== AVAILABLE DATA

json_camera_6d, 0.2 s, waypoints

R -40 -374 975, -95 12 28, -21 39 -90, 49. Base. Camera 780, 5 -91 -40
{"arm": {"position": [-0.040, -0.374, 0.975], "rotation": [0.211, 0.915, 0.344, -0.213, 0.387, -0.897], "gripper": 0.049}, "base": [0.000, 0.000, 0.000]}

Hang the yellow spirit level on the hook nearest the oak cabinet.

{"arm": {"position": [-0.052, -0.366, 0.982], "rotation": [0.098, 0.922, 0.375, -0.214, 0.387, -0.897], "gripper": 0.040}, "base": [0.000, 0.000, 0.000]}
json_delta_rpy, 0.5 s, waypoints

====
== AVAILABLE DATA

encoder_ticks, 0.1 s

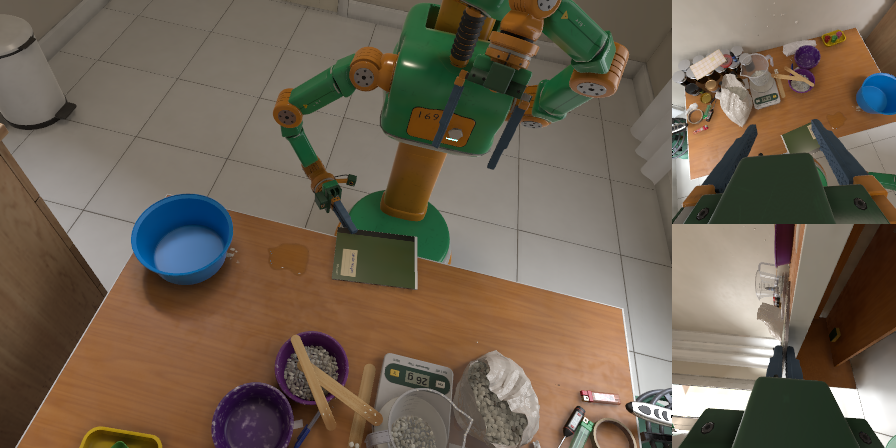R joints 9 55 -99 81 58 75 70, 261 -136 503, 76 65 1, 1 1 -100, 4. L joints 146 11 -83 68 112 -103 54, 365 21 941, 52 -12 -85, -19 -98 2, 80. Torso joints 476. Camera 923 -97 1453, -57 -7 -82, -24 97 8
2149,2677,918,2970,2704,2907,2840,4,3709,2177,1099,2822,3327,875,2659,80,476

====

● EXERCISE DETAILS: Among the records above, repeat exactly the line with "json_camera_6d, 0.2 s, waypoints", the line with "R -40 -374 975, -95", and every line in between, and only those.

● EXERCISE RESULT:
json_camera_6d, 0.2 s, waypoints

R -40 -374 975, -95 12 28, -21 39 -90, 49. Base. Camera 780, 5 -91 -40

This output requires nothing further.